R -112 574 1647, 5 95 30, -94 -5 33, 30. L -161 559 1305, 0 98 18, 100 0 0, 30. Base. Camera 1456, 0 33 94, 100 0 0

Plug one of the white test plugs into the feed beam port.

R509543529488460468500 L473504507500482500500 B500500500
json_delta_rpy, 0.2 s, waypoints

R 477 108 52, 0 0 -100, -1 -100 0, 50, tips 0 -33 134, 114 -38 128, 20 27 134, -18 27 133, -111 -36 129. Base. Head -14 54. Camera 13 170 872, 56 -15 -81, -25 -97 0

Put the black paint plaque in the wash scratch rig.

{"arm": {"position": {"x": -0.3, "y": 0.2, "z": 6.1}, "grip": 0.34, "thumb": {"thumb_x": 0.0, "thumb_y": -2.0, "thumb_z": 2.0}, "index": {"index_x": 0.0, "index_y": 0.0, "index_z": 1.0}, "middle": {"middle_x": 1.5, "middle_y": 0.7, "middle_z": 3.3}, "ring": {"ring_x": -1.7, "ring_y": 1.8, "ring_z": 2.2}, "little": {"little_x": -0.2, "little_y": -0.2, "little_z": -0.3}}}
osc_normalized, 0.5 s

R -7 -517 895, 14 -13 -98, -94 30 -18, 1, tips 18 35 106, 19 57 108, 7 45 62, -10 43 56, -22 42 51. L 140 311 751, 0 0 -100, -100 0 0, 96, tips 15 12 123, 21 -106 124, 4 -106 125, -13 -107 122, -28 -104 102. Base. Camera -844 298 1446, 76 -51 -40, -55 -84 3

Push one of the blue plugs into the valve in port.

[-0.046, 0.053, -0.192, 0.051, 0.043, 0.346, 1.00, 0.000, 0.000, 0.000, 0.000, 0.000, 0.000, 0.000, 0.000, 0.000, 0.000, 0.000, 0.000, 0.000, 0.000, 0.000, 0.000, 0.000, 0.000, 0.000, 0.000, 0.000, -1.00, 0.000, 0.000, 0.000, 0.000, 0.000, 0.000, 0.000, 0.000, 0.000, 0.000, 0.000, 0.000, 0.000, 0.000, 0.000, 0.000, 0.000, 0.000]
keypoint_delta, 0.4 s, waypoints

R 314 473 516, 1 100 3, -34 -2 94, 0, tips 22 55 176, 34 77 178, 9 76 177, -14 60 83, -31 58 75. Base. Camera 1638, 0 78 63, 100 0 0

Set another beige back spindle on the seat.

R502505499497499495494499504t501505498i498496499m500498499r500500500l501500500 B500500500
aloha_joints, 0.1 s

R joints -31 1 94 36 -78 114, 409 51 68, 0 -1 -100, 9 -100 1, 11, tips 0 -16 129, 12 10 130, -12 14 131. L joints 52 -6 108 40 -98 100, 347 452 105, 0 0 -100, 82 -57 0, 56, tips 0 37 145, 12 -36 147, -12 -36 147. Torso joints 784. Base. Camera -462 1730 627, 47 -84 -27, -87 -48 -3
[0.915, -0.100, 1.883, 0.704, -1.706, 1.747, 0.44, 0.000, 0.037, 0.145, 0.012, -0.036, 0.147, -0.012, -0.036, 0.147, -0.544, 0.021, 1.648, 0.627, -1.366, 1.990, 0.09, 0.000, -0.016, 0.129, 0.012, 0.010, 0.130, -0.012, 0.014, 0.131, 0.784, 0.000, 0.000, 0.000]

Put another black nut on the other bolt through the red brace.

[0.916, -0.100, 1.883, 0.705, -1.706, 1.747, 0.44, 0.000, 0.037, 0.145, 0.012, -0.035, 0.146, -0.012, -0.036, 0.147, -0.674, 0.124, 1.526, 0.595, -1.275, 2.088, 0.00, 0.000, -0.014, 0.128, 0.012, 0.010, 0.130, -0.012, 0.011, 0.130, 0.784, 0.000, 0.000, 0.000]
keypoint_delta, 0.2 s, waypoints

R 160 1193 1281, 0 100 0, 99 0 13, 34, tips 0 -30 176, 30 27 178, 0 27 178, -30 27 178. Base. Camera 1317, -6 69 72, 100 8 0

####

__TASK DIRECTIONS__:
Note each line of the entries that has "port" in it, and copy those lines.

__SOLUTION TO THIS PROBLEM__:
Plug one of the white test plugs into the feed beam port.
Push one of the blue plugs into the valve in port.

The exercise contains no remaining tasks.